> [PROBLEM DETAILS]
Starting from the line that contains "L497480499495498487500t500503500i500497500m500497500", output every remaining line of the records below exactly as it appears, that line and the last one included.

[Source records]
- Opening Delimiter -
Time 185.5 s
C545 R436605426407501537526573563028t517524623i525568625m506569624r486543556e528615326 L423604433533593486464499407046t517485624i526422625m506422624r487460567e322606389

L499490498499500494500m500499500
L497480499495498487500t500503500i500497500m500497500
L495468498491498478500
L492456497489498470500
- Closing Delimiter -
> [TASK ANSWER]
L497480499495498487500t500503500i500497500m500497500
L495468498491498478500
L492456497489498470500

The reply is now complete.